Por Víctor Baptista*/ Opinión
Para los apresurados de cierta oposición, pareciera que siguen sin entender la vocación totalitaria del régimen y por eso viven dándose cabezazos contra la pared del infortunio.
Después del 03 de enero, la luna de miel es entre Trump y
Delcy y no lo disimulan. Trump porque su ambición sigue siendo los negocios, el
petróleo y el oro están por encima de cualquier nimiedad. Delcy, porque
necesita darle tiempo a su presidencia encargada, de mover sus piezas a lo
interno, y esperar una derrota de Trump en las elecciones del medio
tiempo. Creo que a ninguno les quita el sueño si hay un verdadero cambio
en Venezuela. Da fatiga ver de nuevo a dirigentes montados en actividades preelectorales,
ya se creen ministros, gobernadores, alcaldes, diputados, sin percatarse, o se
hacen los locos, que primero hay que comenzar a desmontar los soportes que
desde hace 27 años tiene el chavismo en todas las instituciones del país,
fuerzas Armadas, policías, servicios de inteligencia, fronteras, guerrillas,
narcotráfico, TSJ, Defensoría del pueblo, fiscalía, Asamblea Nacional,
Gobernaciones, y Alcaldías.
El reportaje del The Wall Street Journal sobre la CIA, Chevron y Venezuela es letal y lo lamentable es que para cierta oposición se sigue subestimando.

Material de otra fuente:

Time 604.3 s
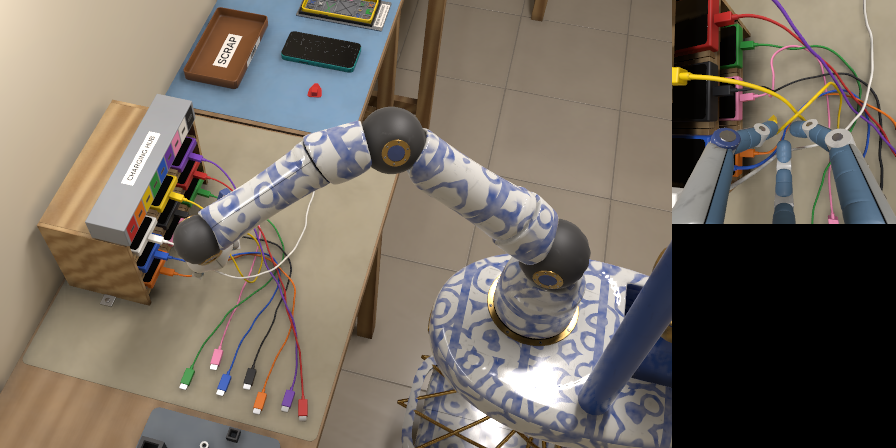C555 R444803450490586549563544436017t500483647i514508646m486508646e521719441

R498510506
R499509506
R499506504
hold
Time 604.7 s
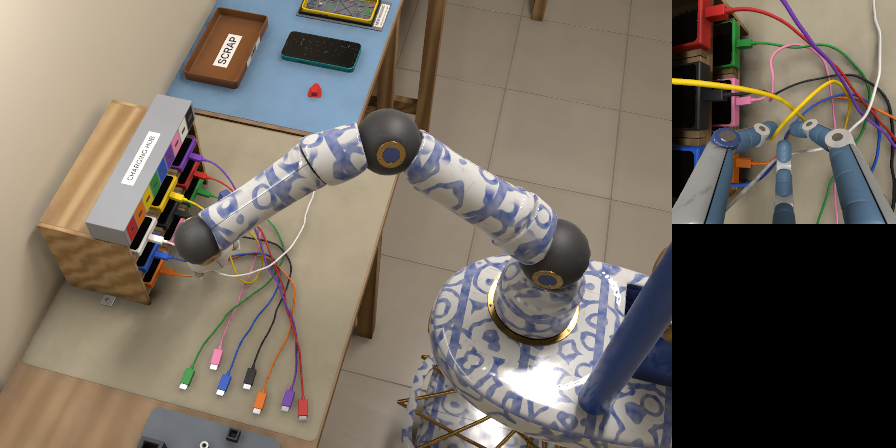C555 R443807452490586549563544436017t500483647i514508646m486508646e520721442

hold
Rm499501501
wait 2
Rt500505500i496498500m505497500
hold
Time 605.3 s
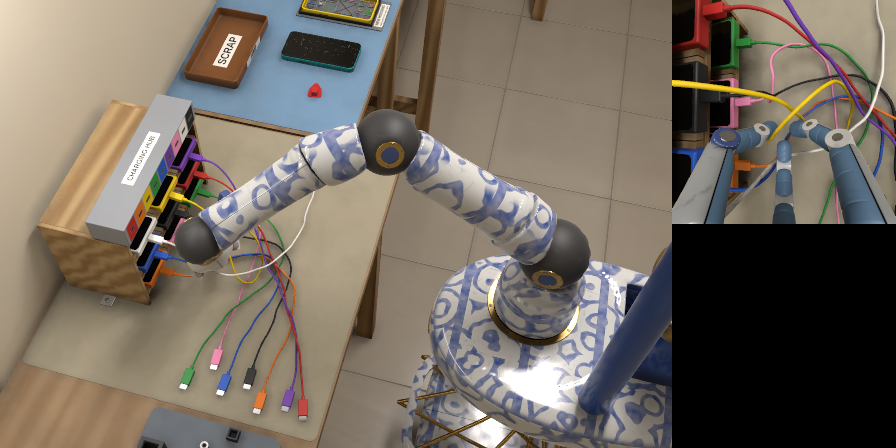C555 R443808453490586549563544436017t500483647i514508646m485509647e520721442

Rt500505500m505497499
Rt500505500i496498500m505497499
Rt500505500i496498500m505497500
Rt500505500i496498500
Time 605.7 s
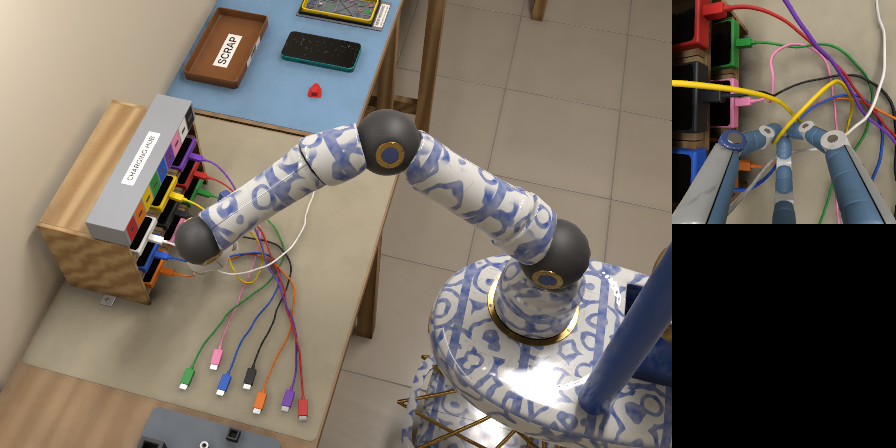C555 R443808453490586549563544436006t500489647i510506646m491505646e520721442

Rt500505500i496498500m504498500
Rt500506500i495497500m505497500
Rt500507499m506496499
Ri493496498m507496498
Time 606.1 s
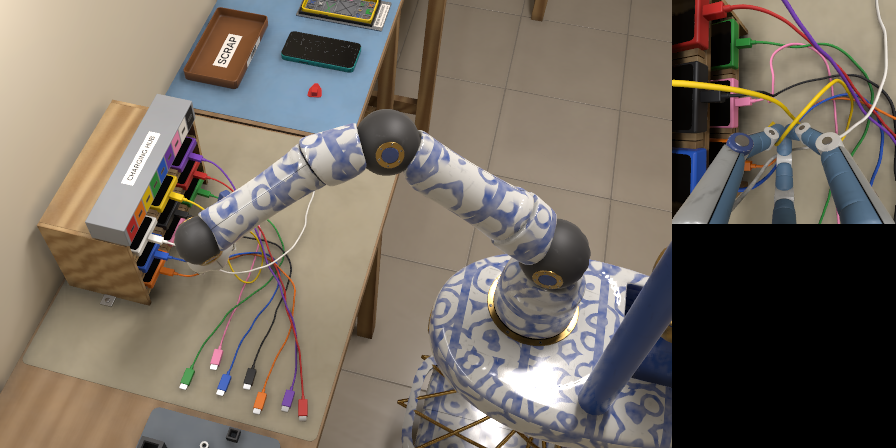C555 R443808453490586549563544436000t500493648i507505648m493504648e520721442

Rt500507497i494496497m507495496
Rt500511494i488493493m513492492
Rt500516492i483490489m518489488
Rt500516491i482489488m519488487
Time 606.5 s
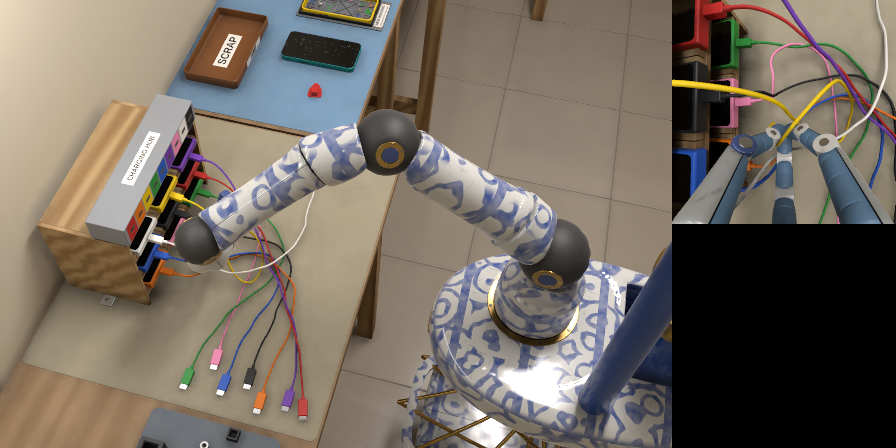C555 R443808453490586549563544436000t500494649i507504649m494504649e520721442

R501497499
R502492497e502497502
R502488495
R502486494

Un país que tiene todas sus instituciones secuestradas donde
se viola permanentemente la Constitución y además con una corrupción esparcida
ferozmente en cada rincón, no solo es terrible, es que debe obligarnos a ser
más acuciosos e inteligentes para ir trabajando en una estrategia alejada de
improvisaciones como la que llevamos arrastrando en los últimos 15 años.
La tan cacareada transición no ha comenzado, Trump y Delcy
andan en lo suyo. El gobierno se niega a la apertura, su consecuencia con el
binomio Partido - Estado, así lo corrobora. ¿De que vale hoy poner fecha a
elecciones en estas condiciones? Es hora de dejar arrebatos, es hora de
recorrer el país, para acompañar a los ciudadanos en sus luchas diarias:
aumento de sueldos y salarios, de las pensiones, apoyar a la gente en los
sectores populares, acompañar a los gremios y sindicatos en sus llamados a la
protesta. Para esto se necesita la unidad de todos, esa es la ruta. Ojalá los
dirigentes lo entiendan.
*Dirigente político en el estado Aragua.